「ハンドブック交通事故診療」を読んでの感想

改訂版を買った理由

2日前に本が届いた。「”Q&Aハンドブック交通事故診療」。かつての旧版の副題が「医療機関のためのガイドラインと患者対応のノウハウ」とあるように、医療機関のために書かれた本であり、その主張のメインは対損保交渉のためのマニュアル本である。この本、だから損保関係者側の評価が極めて低い。

初版は持っていたから、最新版に買い換えたことになる。私のような貧乏人には5000円以上もする本の出費はかなり痛い。少々改定されても買う気になれない。というか、買えない。それでも買う気になったのはページ数が130ページも増えたこと。初版発行日が2004年5月22日なのでそれから20年近く経っていることが、その理由である。実際に、具体的にどこがどう変わったのか。目次はまったく変わったが、その内容は劇的に変わったという印象はない。

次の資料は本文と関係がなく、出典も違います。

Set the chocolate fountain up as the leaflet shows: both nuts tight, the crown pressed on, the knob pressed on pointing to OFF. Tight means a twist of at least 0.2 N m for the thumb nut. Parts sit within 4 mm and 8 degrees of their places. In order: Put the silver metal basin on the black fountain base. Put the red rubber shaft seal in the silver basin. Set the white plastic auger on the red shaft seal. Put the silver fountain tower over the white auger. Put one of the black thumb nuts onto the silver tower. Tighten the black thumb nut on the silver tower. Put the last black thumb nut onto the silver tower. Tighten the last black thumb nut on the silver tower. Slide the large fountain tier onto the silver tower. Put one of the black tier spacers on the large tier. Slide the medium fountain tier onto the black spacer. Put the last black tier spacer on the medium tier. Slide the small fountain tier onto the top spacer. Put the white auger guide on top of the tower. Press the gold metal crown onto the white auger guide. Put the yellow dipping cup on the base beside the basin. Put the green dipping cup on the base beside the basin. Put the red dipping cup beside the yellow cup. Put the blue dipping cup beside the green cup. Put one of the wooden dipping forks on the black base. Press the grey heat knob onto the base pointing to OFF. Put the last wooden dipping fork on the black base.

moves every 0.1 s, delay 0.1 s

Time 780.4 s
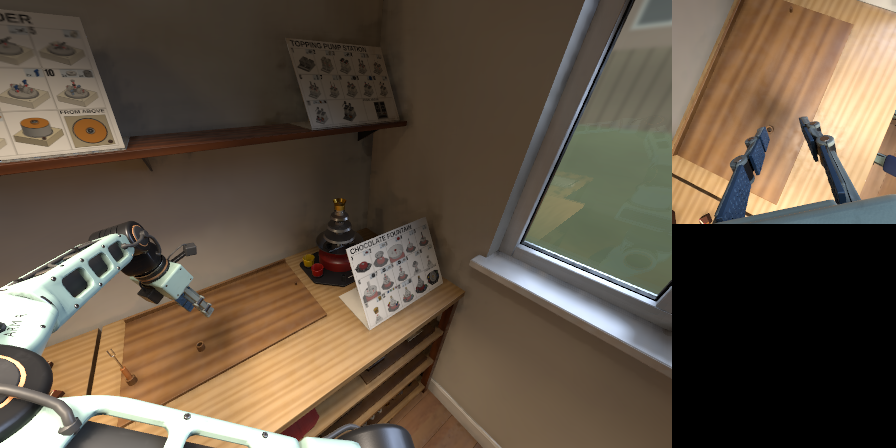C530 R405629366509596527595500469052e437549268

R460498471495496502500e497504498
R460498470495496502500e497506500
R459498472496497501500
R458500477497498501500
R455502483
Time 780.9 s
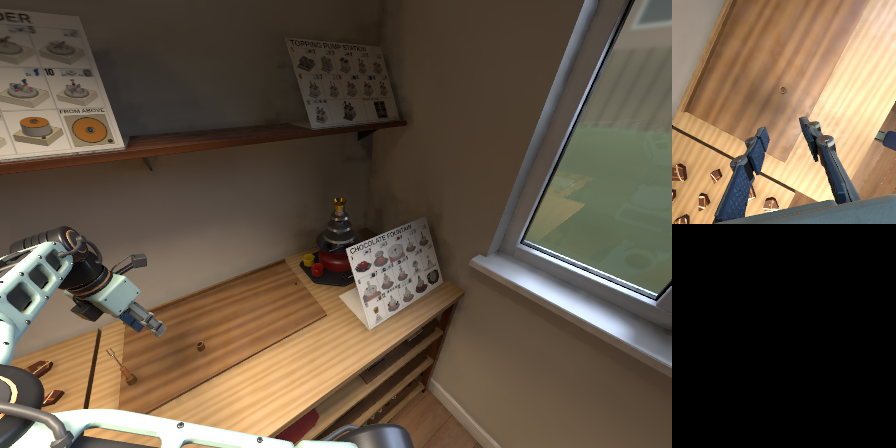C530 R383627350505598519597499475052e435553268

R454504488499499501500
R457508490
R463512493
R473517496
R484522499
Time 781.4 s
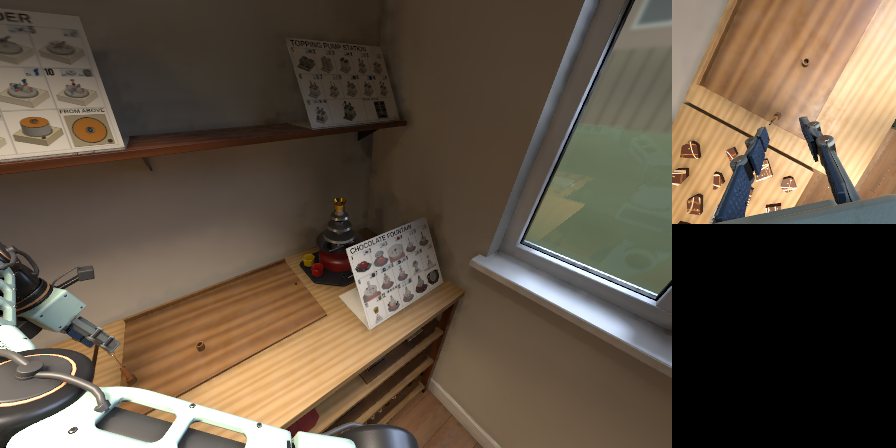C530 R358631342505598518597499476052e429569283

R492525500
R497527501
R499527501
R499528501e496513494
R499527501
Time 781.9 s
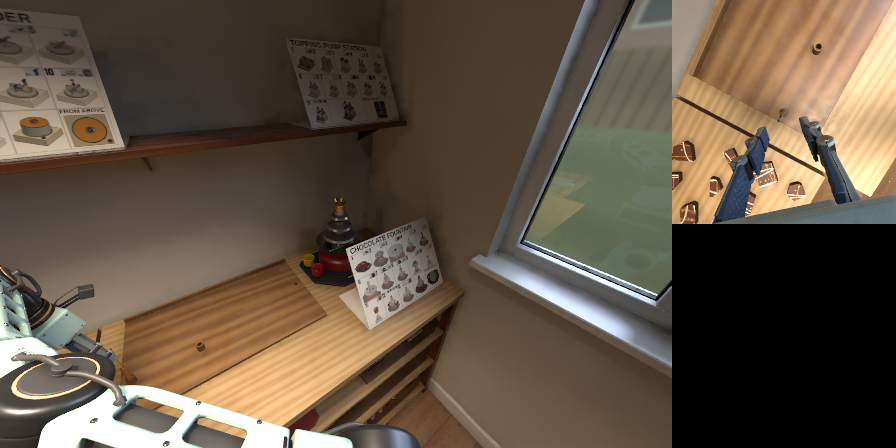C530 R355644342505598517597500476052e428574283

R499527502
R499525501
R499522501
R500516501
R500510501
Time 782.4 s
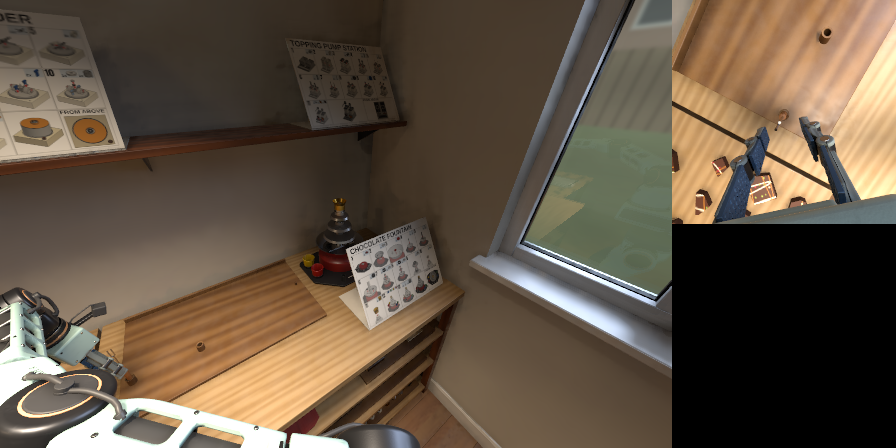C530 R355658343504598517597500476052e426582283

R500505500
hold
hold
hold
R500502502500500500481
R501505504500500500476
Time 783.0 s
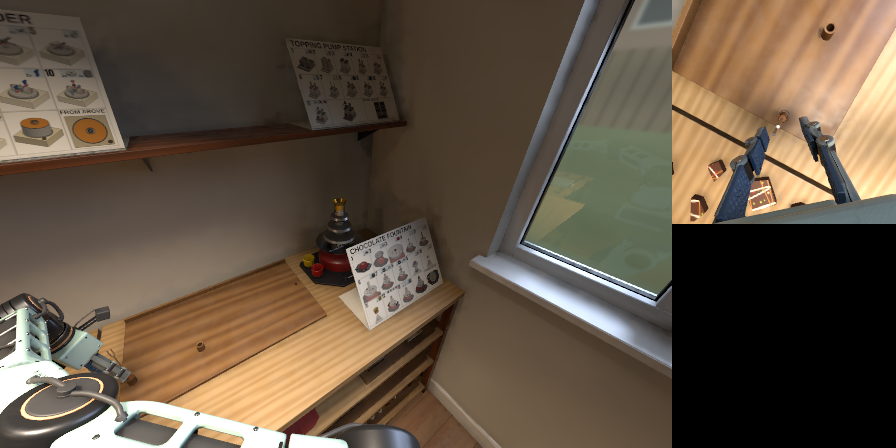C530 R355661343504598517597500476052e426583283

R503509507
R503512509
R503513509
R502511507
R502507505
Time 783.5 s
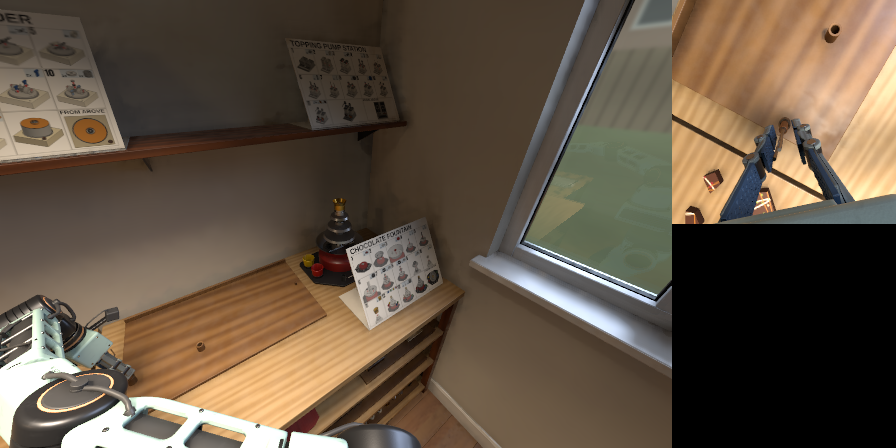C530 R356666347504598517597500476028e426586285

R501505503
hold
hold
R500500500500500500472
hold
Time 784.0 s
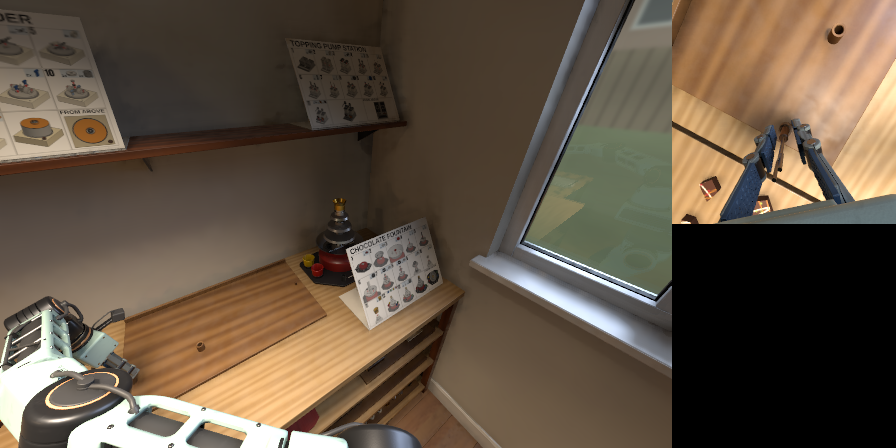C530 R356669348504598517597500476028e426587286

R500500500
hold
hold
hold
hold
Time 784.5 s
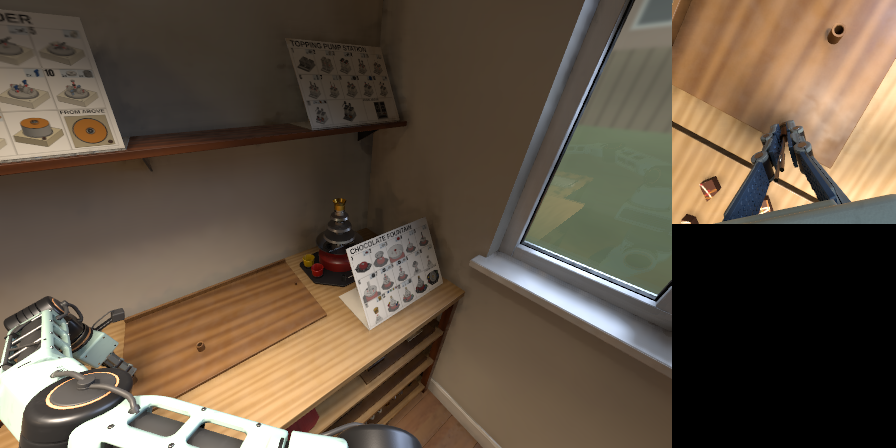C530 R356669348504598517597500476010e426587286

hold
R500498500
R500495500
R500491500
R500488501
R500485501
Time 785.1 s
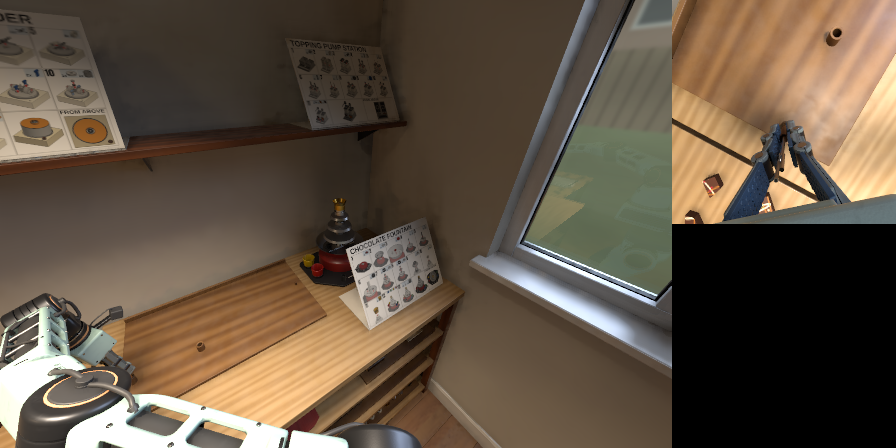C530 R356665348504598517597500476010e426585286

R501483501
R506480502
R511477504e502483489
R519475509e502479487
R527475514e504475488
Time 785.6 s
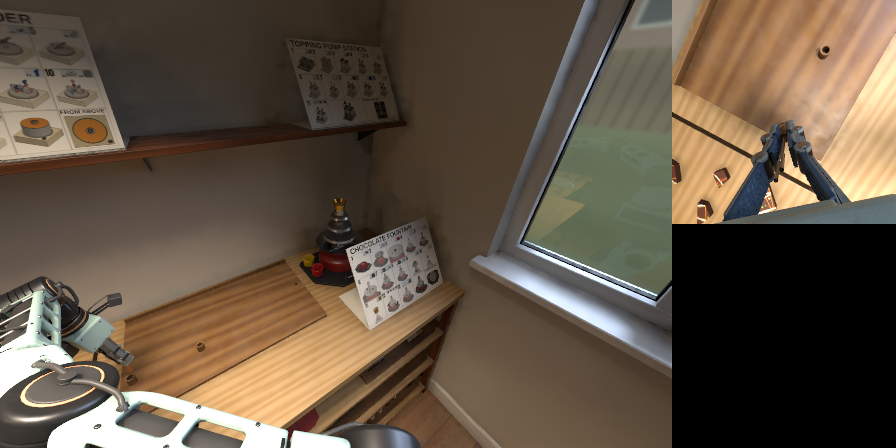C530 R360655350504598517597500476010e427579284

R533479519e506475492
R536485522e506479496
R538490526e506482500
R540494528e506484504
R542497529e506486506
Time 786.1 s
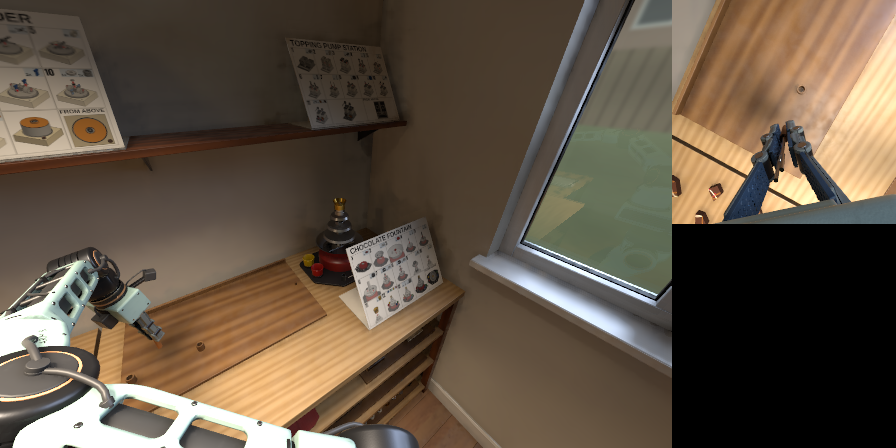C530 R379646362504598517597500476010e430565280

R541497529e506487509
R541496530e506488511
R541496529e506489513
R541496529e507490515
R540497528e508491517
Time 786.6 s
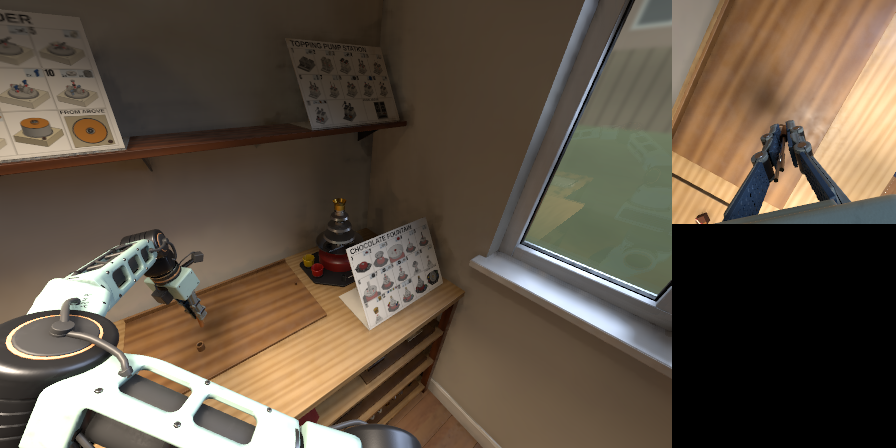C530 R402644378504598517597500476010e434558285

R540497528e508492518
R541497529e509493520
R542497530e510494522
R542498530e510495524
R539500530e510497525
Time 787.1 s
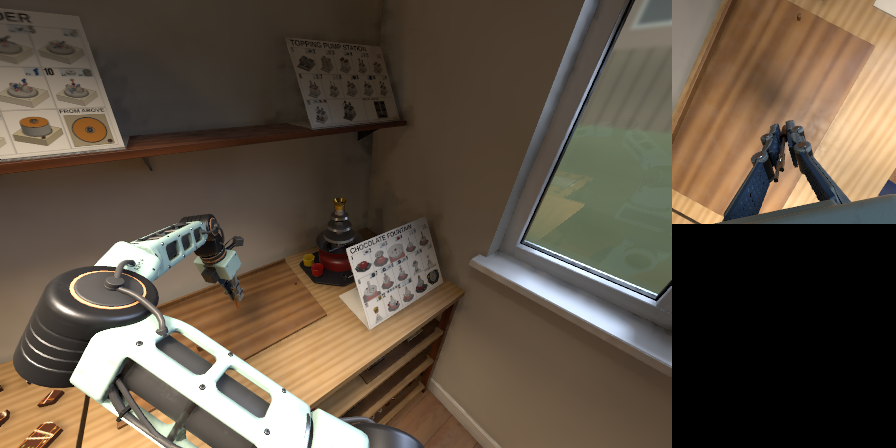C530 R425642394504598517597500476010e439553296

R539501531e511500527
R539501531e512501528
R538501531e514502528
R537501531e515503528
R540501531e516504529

初版については別サイトで不満たらたらのことをかつて書いた。誤字・脱字が多かったこと。文章として意味が通らないところが何箇所もあったこと。さらに、医者による偏見本だということ。したがって、医者がどうなふうに思っているのか、それを知るには格好の本だといえよう。その偏見の例としてかつてあげたところと比べて最新版ではどうなっているのか。何も変わっていなかった。反省なき日本民族みたいなものだ。ここでは、自分が属していたリサーチに関して言及してみたい。

リサーチにかかわる記載についての不満

率直な感想を述べよう。たとえば、リサーチにかかわって、こう書いてある。

「リサーチとは」

「リサーチの問題点は、単に調査することでなく、医療機関と単価の切下げ交渉をしたり、患者に健保切替えを迫ったりして圧力をかけることです」(P180)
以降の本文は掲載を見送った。